How we get to know God is the topic of the first 9 paragraphs of the first Century of “Theology, the Divine Economy, and Virtue and Vice.”
St. Maximos repeats his frequent theme of the impossibility of complete knowledge of God, using new metaphors and parallelisms.
It is impossible to fully know God because He transcends “the summit of all spiritual knowledge,” he tells us. How could we? God is “an infinite union of three infinites. Its principle of being, together with the mode, the nature and the quality of its being, is altogether inaccessible to creatures. For it eludes every intellection of intellective beings, in no way issuing from its natural hidden inwardness, and infinitely transcending the summit of all spiritual knowledge.”
We can only know God by participation through the virtues we cultivate within us. Yet goodness in humans is “substantive since it has an origin, a consummation, a cause of being, an. d motion, so far as its being is concerned, towards some final cause”
For God, however, “good is that which has no origin, no consummation, no cause of being and no motion whatsoever, so far as its being is concerned, towards any final cause.” God’s existence is prior that that of created things. In contrast, we can only derive our existence through participation in His.
In fact, “Not only is the divine Logos prior to the genesis of created beings, but there neither was nor is nor will be a principle superior to the Logos.”
Hence our knowledge through participation is limited. We cannot participate in God’s essence or be coeternal with Him “who willed [us] to exist.”

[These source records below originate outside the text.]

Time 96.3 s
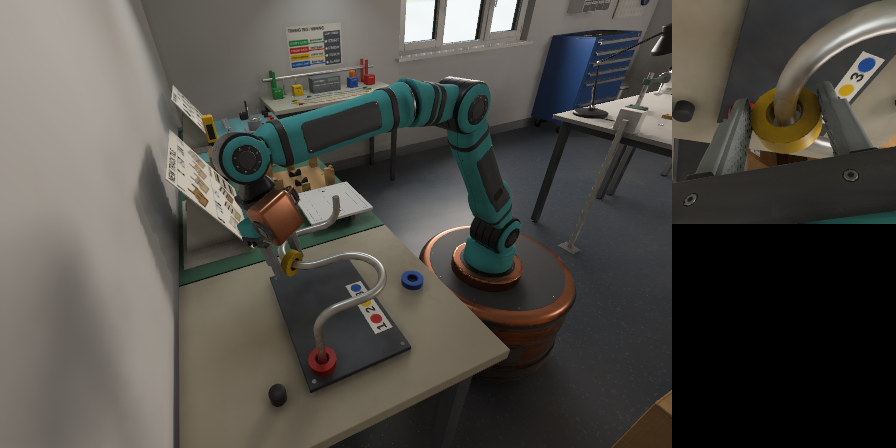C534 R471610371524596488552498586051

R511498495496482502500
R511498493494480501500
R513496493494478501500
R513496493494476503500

Yet how wonderful it is that God made us capable of participating and being “participated in.” Our incompleteness is also our bridge to God and humans, and hope for redemptions. St. Maximos spends some time expounding on the nature of knowledge through participation.

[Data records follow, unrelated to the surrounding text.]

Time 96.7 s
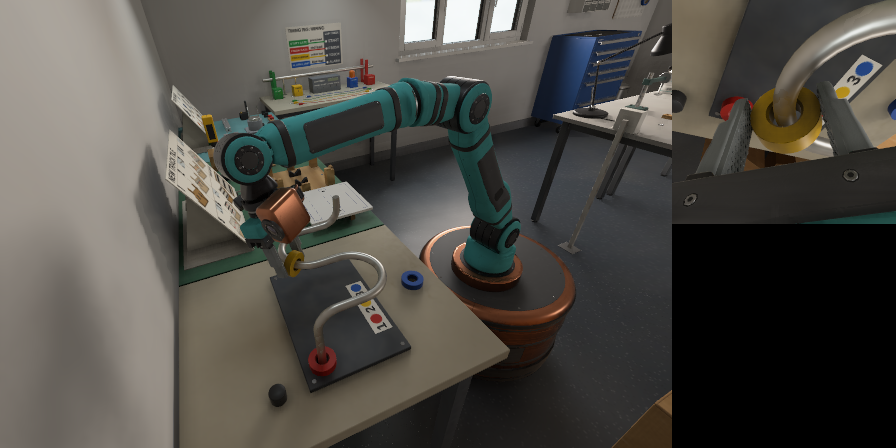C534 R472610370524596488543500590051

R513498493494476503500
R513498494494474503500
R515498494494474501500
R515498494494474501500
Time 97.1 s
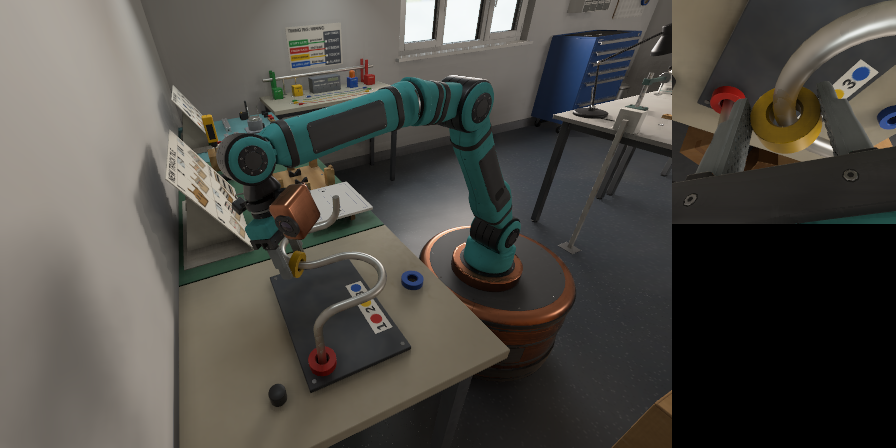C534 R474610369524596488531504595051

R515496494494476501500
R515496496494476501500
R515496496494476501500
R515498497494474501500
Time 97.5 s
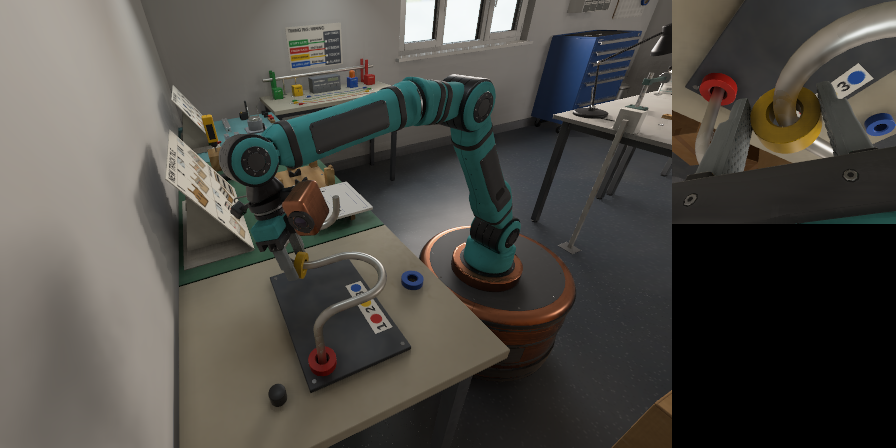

First, knowledge through participation requires mutual desire and a synergistic relationship between God and man:
“…God, in whose essence created beings do not participate, but who wills that those capable of so doing shall participate in Him.”
Secondly, the various modes of participation allow constant renewal.
In his desire, humility and love of man, God “becomes an infant and moulds Himself in [us] through the virtues.” Thus, He reveals Himself in us according to what each of us is able to accept and understand at any given moment, though His true nature and reasons remain invisible. The multiple and constantly new modes of God’s manifestation in us imply infinite possibilities of growth and continuous renewal.
This is why, St. Maximos tells us,
… the apostle, when wisely considering the power of this hidden activity, says, ‘Jesus Christ the same yesterday, and today, and throughout the ages’ (Heb.r 3 : 8) ; for he sees the hidden activity as something which is always new and never becomes outmoded through being embraced by the intellect.
Thirdly, God gives the energy and tools to participate.
“…it is He who has given to nature the energy which produces its forms, and who has established the very is-ness of beings by virtue of which they exist.”
St. Maximos compares God to an artist. If an artist is able to conceptualize shapes and forms before putting them on the canvass “how much more does God Himself bring into existence out of nothing the very being of all created things, since He is beyond being and even infinitely transcends the attribution of beyond-beingness.”
While we, humans, are created beings and God is unoriginate, He allows us to uncover his presence among created things and decipher the truth.
“It is He who has yoked the sciences to the arts so that shapes might be devised” and so that our intellect can integrate and apply them.
Artists can conceive and re-create shapes and forms; and we apply science and art, intellect and heart to become capable of participating in God at the highest level.